Вздрогнув, телефон родил желтый пакетик. Абонент «Аля-ля-ля».
«Ты где? Хочу скорей. Твоя нескладёха».
Подождал минуту — больше никому на белом свете не важен.
Бездумно пошел пешком, то ветку встречного дерева качая на пути, то будто случайно касаясь всякого прохожего.
Алька стояла у окна, как принцесса на выданье.
Она взмахнула рукой — так, словно я искал ее во всех окнах дома и мог заблудиться, зайти не в ту квартиру.

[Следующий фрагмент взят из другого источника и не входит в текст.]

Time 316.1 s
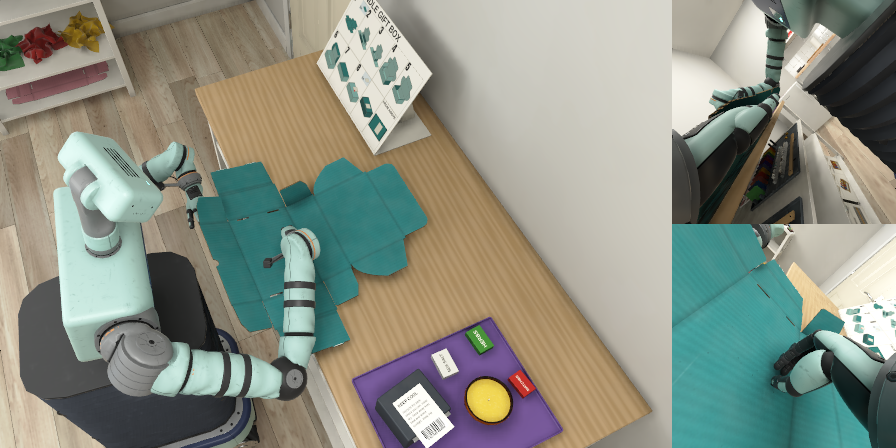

Вприпрыжку вбежал по ступенькам к парадной, едва нащелкал домофон, дверь сразу по-детски заверещала, что вовсе не шло ее железному корпусу, и мягко распахнулась.

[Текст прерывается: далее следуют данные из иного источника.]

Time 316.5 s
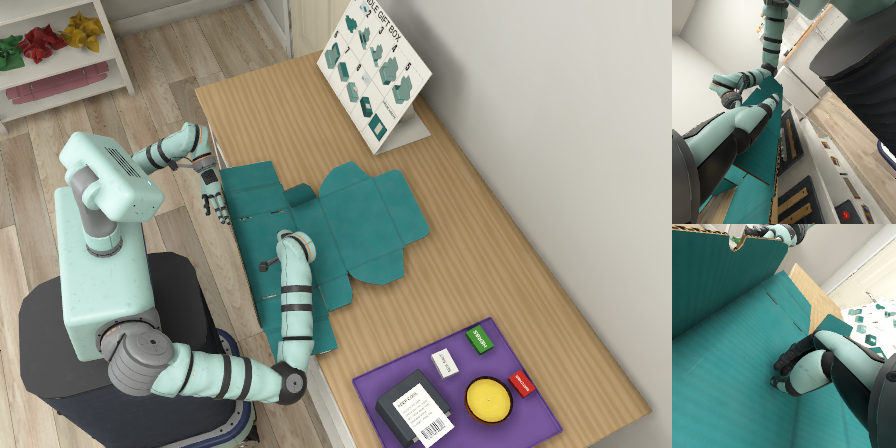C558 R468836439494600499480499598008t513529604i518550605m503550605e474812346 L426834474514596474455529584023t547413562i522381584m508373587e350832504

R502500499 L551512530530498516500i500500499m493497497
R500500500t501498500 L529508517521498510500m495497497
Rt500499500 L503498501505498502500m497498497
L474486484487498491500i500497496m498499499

Этаж я перепутал, выскочил, огляделся, как вор: вижу, номера квартир на дверях совсем другие, подумал сразу, что не тот подъезд, не тот дом, и только в третью очередь пришла мысль, что надо еще вверх, вверх подняться.
Сердце куролесило.
Аля ждала, раскрыв дверь.
От нее исходило явственное ощущение, что она уже обо всем догадалась.
Она даже не спросила, зачем я вышел ниже этажом, — всё было ясно, все было неважно, спрашивать было не о чем.
Я вбежал в ее дом, как будто у меня за спиной горело, спина дымилась, пятки жгло, кидал свою одежду повсюду, носки эти оранжевые, ремни, рубахи, она помогала, невнятно приговаривая шепотом, будто заговаривая что-то, кого-то.
Качнуло лампу в глазах. Перевернулось и зависло в полунаклоне, как ромб, окно. Покрывало на диване красным, шершавым цветком било в самые губы — хотелось поймать его, сорвать со стебля, сжевать…
И вот! И вот! И вот!
И вот всё. Всё. Всё.
Шляпу лампы выровняло, ромб окна встал на место, цветок оказался тряпичным.
Проявилось Алино лицо.
— Дверь была открыта, — сказала она, усмехаясь. — Весь подъезд нас слышал.
Я собрал одежду, она была уже совсем не горячей, а какой-то волглой, будто я раскидал ее во вчерашние лужи.